The writing is very readable and lighthearted in style without seeming patronizing or lacking in seriousness. The tribulations of travel to and in third world countries is the subject of many humorous anecdotes. Khan has a ghost writer, William Patrick, who in this case is given credit on the front cover and even a photo credit on the inside back flap, something I like to see. As a writer myself I know that having a good story is not enough in an of itself; one needs good writing skills to make it come alive for the reader. Patrick deserves credit for a top-notch job. I greatly enjoyed this book.
August 28, 2016
Open Season by C.J. Box
Open Season by C.J. Box
My rating: 5 of 5 stars
C.J. Box has a new fan. This is a terrific mystery, full of good, solid detective work, a likeable main character, and a great setting. Joe Pickett is a Wyoming State game warden, a bit different for a mystery leading man, and he’s as decent and wholesome as you’re ever going to find between two book covers. He’s a family man with a lovely wife and two beautiful daughters. He’s surrounded by gun-toting louts, bureaucrats, and dilettante environmentalists, among others. One of those louts turns up dead on his woodpile in the middle of the night.

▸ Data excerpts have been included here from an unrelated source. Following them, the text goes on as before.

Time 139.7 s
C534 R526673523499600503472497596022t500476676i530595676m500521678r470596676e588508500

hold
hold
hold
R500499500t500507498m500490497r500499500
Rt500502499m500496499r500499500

I’ve had the privilege of living in Wyoming very near the fictional town where Joe lives. My grandfather was a county sheriff there and when he wasn’t sheriff he sometimes led elk hunters into the mountains, too, so this setting and story line hit very close to home. Box has the local demographic and terrain absolutely nailed. I really like that Joe is no super-hero. He’s not a good shot with a pistol, although he wields a mean shotgun. He’s good-sized if I remember right, but he doesn’t get into fist fights because he’s too laid back and peaceable. He’s a straight arrow who knows it’s his duty to enforce the game laws and the endangered species act even when he doesn’t seem to think they’re all that sensible. He’s just a nice guy who loves the mountains and is trying to do his job and support his family.
There’s enough action and suspense to keep you reading (or listening, as I did), yet there was a minimum of gore and no cursing at all that I recall. The only real criticism I have is the author’s decision to make the murderer a pedophile, too. It wasn’t consistent with anything else in the plot and we had plenty of reason to hate him already without that. I’ve seen other authors do that with their first book. Hey, we get it, he’s the bad guy, you don’t need that fondling and nasty language.
The narrator, David Chandler, was excellent.